Empoli, 21 giugno 2006

 

Caro Claudio, tu mi hai aperto una porta e io vi sono irrotto… Mi avevi detto di inserire una decina di mie poesie per fornire un mio profilo. Ma che vuoi profilare? I versi che seguono, già tanti, non sono nemmeno un cinquecentesimo di quanto ho scritto e, come vedrai, ho dovuto tralasciare “Sirene”. Potresti accennare al poema dicendo che già ne riporti il primo canto nel tuo sito. Ho lasciato anche L’origine, Ninfale, ecc. ecc., e ancora ecc. ecc. Ho dato un po’ più di spazio a Rose d’eros, un libro ormai irraggiungibile, perché fu il mio esordio ed è pinato di ricordi. Non mi chiedere fotografie: ne hai già una. Altro materiale lo puoi cavare dal mio sito. Con affetto, Marco

 

 

 

Da Rose d’eros, Ed. Vallecchi, Firenze 1981.

 

 

Da INTROITO

 

                             I

 

Mai nel giardino dell’uomo possiate appassire,

ma sempre odoriate a chi un ignoto bene chiusi

urge i suoi giorni, e non vive e vorrebbe, e non muore e

vorrebbe, grazia misericorde in lui stillando

da paradisi altissimi, nuova tra le lacrime

bellezza alla pietà si arcobaleni, voi gemmee

piaghe, in bocca gli mutiate il sapore del pane.

 

                             II

 

Carte dimenticate anche per secoli siate,

purché un giorno, per caso, cada su voi uno sguardo,

e una mano si degni della polvere e sfogli

antiche sfogli passioni, ed un ciglio ne tremi,

un brusio come d’api dal suo cuore risorga.

 

 

Da GIORNI DELLA VITA DI MEZZO

 

22-1-73

Che sia contato proprio niente per te?

tra dieci trent’anni, già quasi una vecchia

se vivi, con la granata in mano, férmati

come a veder lontano un istante, rada

ravvìati una ciocca (fu ebano) e un sospiro

di rose ti risorga, un guizzo di sole

nei giorni tra la soglia e l’acquaio,

che or nella lieta vita febbre affilata

fosti, questa deserta notte, in qualcuno,

più neanche nome in te, turbato bisbìglio…

 

24,25-1-73

E il tempo, il tempo! Che farò a quei giorni?

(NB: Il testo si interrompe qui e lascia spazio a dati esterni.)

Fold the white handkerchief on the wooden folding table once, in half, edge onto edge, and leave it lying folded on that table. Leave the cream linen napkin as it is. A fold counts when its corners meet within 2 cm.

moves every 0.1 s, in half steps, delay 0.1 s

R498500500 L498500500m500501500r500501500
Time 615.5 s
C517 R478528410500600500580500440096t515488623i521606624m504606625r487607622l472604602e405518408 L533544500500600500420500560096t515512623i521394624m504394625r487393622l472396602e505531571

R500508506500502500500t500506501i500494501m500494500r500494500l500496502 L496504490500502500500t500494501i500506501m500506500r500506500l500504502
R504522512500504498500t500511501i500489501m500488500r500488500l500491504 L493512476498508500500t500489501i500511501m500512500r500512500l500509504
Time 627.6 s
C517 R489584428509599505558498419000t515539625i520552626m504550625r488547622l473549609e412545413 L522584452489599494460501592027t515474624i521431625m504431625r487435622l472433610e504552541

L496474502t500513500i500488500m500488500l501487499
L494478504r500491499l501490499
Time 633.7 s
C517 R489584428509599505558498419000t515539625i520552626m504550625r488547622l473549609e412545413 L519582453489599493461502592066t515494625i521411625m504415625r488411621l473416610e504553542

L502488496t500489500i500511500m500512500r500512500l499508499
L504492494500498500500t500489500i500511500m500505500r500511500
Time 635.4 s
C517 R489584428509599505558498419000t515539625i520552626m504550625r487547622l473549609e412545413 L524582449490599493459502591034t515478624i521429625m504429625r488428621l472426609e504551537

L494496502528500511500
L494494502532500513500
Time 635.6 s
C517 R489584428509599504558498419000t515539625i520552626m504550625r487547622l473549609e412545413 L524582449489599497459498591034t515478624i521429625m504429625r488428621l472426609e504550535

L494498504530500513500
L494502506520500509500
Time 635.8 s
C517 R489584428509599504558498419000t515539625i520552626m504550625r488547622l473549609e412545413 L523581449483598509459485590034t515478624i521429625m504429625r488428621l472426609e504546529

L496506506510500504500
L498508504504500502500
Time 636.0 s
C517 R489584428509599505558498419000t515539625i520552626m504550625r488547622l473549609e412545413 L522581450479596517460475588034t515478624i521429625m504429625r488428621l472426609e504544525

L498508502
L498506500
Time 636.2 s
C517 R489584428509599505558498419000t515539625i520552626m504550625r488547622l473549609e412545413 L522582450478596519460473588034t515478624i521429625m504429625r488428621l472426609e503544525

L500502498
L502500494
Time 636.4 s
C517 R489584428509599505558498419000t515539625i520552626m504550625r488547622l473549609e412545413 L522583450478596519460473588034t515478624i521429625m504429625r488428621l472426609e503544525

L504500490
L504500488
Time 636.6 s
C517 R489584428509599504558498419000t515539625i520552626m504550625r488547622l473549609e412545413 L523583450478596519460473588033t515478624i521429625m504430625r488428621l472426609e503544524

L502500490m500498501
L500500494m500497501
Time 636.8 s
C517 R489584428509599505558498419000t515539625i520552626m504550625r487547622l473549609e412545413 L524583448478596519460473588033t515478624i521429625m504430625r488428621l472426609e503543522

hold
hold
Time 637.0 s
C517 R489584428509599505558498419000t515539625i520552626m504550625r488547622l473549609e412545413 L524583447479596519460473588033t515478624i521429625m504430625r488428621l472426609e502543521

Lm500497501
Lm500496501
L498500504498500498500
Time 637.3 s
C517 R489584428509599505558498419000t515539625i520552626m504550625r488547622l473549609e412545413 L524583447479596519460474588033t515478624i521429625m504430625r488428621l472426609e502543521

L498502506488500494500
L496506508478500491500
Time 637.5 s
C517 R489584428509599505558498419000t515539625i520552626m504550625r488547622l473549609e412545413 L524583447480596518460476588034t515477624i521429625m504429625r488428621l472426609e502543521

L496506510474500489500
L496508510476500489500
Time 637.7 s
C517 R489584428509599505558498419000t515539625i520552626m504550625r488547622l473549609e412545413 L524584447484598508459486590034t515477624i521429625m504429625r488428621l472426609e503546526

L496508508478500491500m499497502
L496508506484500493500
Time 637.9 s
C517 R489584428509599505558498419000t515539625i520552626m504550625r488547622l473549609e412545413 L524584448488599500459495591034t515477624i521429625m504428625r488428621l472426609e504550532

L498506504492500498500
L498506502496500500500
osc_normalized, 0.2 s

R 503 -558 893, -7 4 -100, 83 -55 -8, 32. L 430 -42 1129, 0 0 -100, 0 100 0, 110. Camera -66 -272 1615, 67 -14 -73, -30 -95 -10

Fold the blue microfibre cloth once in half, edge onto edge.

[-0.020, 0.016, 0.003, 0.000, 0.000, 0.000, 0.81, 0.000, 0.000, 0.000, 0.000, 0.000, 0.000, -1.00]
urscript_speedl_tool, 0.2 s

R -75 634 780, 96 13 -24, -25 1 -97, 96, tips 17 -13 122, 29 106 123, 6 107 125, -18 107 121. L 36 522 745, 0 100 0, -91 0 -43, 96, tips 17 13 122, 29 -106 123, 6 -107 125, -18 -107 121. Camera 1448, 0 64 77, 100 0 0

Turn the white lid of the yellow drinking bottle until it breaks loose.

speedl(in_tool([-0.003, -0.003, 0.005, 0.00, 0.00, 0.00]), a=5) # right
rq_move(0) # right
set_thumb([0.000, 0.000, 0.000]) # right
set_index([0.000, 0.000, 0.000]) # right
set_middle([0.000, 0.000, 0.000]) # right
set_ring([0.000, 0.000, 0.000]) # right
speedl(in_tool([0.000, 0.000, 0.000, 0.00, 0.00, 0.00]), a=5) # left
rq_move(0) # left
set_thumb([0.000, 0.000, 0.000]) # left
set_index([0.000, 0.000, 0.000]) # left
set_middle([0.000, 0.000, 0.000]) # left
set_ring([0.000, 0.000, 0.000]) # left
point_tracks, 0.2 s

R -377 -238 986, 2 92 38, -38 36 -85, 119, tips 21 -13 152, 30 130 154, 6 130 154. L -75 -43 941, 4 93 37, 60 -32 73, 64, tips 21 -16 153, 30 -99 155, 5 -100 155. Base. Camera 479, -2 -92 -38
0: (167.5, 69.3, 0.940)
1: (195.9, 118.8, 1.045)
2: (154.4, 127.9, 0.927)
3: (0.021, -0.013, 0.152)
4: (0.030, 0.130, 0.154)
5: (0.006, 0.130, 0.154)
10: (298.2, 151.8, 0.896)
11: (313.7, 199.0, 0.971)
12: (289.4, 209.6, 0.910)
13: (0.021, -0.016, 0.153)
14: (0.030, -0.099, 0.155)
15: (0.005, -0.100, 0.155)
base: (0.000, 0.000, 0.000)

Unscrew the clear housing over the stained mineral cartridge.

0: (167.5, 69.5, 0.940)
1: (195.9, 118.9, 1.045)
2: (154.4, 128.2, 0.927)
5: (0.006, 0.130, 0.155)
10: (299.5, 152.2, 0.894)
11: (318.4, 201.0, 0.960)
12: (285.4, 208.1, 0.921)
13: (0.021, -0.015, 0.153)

Graffiata la fronte con unghie infette

gli anni, meno saprò anch’io sorridere,

sarò un uomo sempre stato nessuno,

allora, così ora, uno scontento…

Ma mia una cicatrice nella mente

rifinita da fisima di te,

grazia che avesti inusuale ai giorni

questi, questa che a te perso mi spinge

fingendoti, casta sera d’inverno…

 

 

Da CANTO CARNALE

 

                            Tu mihi sola places

                                            Properzio                                 

 

                             I

 

E senza te questi vivere giorni perséguiti

fisima non del delirio inappaga la piaga,

fulgida t’iniettasti in cupida cruna e rito

non v’è a parole a scioglierti dai nodi invisibili

sempre che straziano, viva ma gli occhi varcasti…

 

Ma voi non la vedete, io sì, lo vedo, muto

chiama alla mia notte perenne, oscuro risorge

il bello e gioioso animale, il cuore dilania

radioso di dolore, in un gorgóglio di luce

esultare io lo sento, naufraga nei silenzi…

 

Mai, ma più avversa, dà tregua, si abbevera avida

ai torrenti di sangue, questo il muto martirio,

sempre prederà me, inerme ella solo sorrida,

e lo spasimo schietto non lo tempera il tempo

e non la grazia, né una grazia, rosa d’inverno…

 

Su in luminoso sussurro sdipana il tuo cuore

una eco a filare nel labirinto effimero

luccichii in fondo al buio, scava abissi un sospiro

tenui eterni, perché dove io sarò, tu sarai

(mi piaci tu sola), sempre in te muoio, e risorgo.

 

 

               ELEGIA SECONDA

 

                    Io non nacqui ananasso, ma cipolla

                                                Luigi Settembrini

 

Mi chiamarono a sé bambinetto, mi tirarono

   su le Muse, aurea istillandomi l’arte;

da allora le amai, con favole mi trastullavano;

   poi, crescendo, ben ne conobbi l’affetto

severo, esclusivo, terribile il muto biasimo

   poi che spartire altrui io osando il mio cuore.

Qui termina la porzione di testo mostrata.